Vietnam : les leçons chinoises

TOKYO – Dans les trente années qui ont suivi la seconde guerre mondiale, le Vietnam a été sous les feux de la rampe internationale. Ses victoires sur la France et les Etats-Unis furent les guerres déterminantes d’indépendance de l’ère post-coloniale. Mais depuis ces scènes immortelles d’hélicoptères de l’armée américaine survolant l’ambassade américaine abandonnée de Saigon en 1975, le Vietnam a globalement disparu de la conscience internationale.

Ce n’est plus le cas. La position stratégique du Vietnam –  en tant que voisin de la Chine, et parallèle aux grandes routes de navigation maritime de l’Asie – a toujours conféré une considérable importance à ce pays, ce qui peut en partie expliquer pourquoi ses guerres anticoloniales ont été si longues. Ces dernières années, cependant, l’importance stratégique du Vietnam s’est considérablement accrue, grâce à la formidable – mais pas toujours bien reconnue – évolution de ses performances économiques et des orientations de sa politique étrangère.
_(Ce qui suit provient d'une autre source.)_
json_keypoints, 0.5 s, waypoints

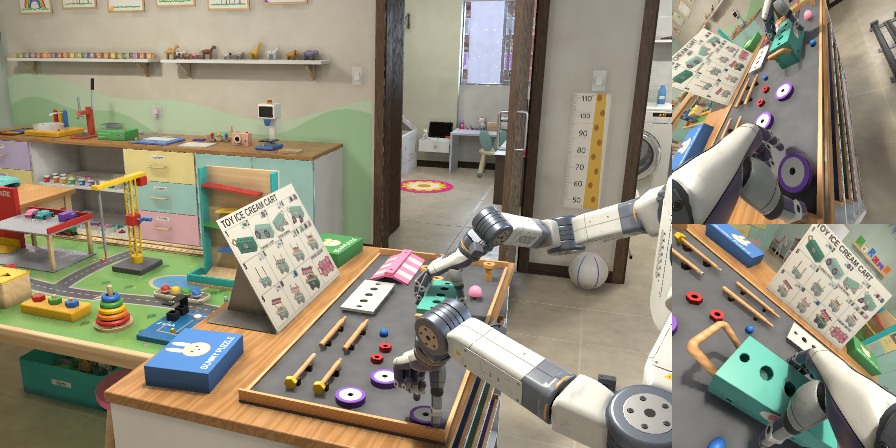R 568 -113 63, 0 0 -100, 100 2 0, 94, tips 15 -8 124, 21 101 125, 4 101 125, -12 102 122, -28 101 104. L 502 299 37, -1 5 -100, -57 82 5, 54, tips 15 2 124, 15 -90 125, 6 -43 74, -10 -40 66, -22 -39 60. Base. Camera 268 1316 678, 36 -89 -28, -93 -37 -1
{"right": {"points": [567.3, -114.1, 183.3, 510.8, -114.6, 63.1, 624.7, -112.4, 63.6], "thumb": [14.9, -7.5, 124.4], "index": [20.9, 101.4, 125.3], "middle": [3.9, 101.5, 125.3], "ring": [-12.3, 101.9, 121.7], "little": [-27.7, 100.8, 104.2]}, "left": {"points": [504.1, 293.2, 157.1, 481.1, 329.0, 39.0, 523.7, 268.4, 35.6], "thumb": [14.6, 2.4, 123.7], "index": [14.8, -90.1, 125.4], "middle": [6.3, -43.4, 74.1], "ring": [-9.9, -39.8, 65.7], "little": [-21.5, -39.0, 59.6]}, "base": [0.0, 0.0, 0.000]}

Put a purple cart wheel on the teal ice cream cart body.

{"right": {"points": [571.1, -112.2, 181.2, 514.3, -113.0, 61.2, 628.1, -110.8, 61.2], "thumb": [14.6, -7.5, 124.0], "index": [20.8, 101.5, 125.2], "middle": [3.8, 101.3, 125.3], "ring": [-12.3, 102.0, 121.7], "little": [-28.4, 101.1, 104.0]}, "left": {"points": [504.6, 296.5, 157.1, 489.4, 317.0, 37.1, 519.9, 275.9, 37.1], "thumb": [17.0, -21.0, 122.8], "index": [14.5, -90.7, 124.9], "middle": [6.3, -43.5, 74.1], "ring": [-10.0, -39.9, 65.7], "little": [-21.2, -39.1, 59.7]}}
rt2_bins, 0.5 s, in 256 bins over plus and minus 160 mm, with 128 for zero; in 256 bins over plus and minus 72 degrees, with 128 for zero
Revigorée par deux décennies de croissance économique rapide et une large ouverture sur le monde extérieur, le Vietnam est aujourd’hui devenu un acteur majeur de la région en matière d’affaires économiques et de sécurité. En effet, le pays a joué un rôle essentiel dans la mise en place du nouvel ordre sécuritaire émergeant de l’Asie ces derniers mois.